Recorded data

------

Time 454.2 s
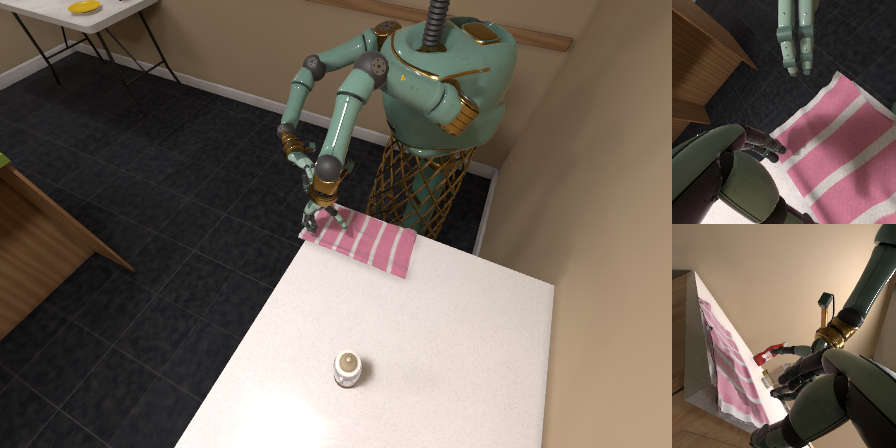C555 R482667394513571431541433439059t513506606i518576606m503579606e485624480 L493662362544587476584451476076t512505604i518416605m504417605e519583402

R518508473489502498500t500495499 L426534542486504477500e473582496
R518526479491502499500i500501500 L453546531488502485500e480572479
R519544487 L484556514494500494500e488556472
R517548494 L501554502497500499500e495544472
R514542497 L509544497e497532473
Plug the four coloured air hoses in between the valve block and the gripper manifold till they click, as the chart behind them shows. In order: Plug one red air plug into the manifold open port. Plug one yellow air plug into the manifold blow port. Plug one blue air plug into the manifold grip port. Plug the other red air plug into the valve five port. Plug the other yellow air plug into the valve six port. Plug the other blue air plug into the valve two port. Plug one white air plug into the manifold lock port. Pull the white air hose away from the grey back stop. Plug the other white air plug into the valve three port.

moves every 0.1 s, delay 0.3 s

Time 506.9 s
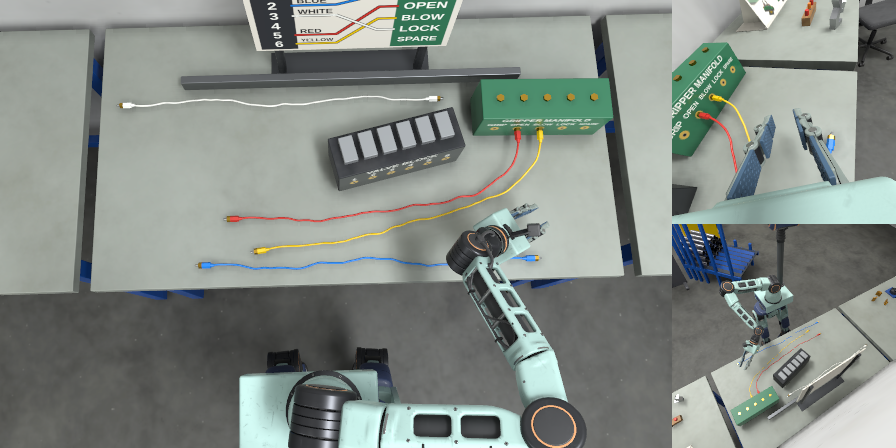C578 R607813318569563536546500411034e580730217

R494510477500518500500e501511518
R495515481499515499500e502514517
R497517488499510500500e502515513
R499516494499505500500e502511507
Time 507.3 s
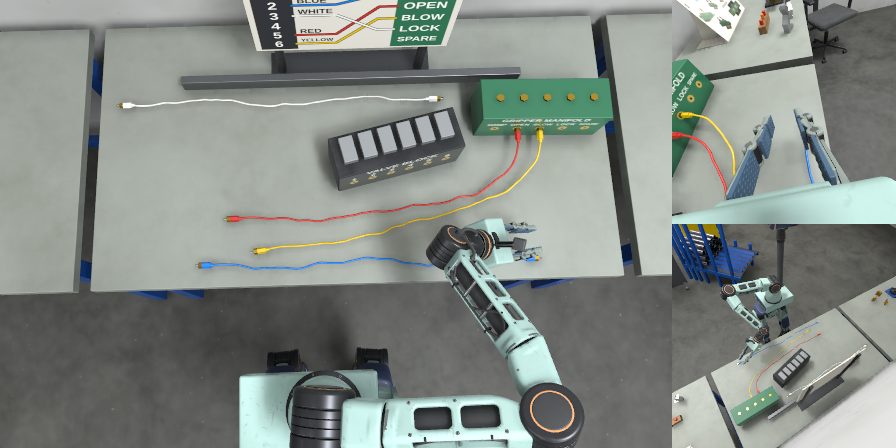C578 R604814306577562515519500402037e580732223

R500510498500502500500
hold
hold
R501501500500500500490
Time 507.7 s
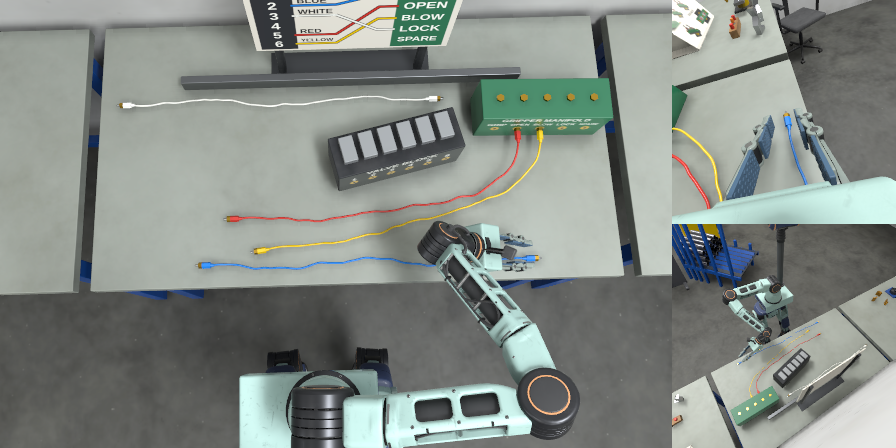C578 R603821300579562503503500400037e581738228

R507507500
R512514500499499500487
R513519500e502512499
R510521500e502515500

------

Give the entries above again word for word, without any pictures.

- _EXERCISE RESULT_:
Time 454.2 s
C555 R482667394513571431541433439059t513506606i518576606m503579606e485624480 L493662362544587476584451476076t512505604i518416605m504417605e519583402

R518508473489502498500t500495499 L426534542486504477500e473582496
R518526479491502499500i500501500 L453546531488502485500e480572479
R519544487 L484556514494500494500e488556472
R517548494 L501554502497500499500e495544472
R514542497 L509544497e497532473
Plug the four coloured air hoses in between the valve block and the gripper manifold till they click, as the chart behind them shows. In order: Plug one red air plug into the manifold open port. Plug one yellow air plug into the manifold blow port. Plug one blue air plug into the manifold grip port. Plug the other red air plug into the valve five port. Plug the other yellow air plug into the valve six port. Plug the other blue air plug into the valve two port. Plug one white air plug into the manifold lock port. Pull the white air hose away from the grey back stop. Plug the other white air plug into the valve three port.

moves every 0.1 s, delay 0.3 s

Time 506.9 s
C578 R607813318569563536546500411034e580730217

R494510477500518500500e501511518
R495515481499515499500e502514517
R497517488499510500500e502515513
R499516494499505500500e502511507
Time 507.3 s
C578 R604814306577562515519500402037e580732223

R500510498500502500500
hold
hold
R501501500500500500490
Time 507.7 s
C578 R603821300579562503503500400037e581738228

R507507500
R512514500499499500487
R513519500e502512499
R510521500e502515500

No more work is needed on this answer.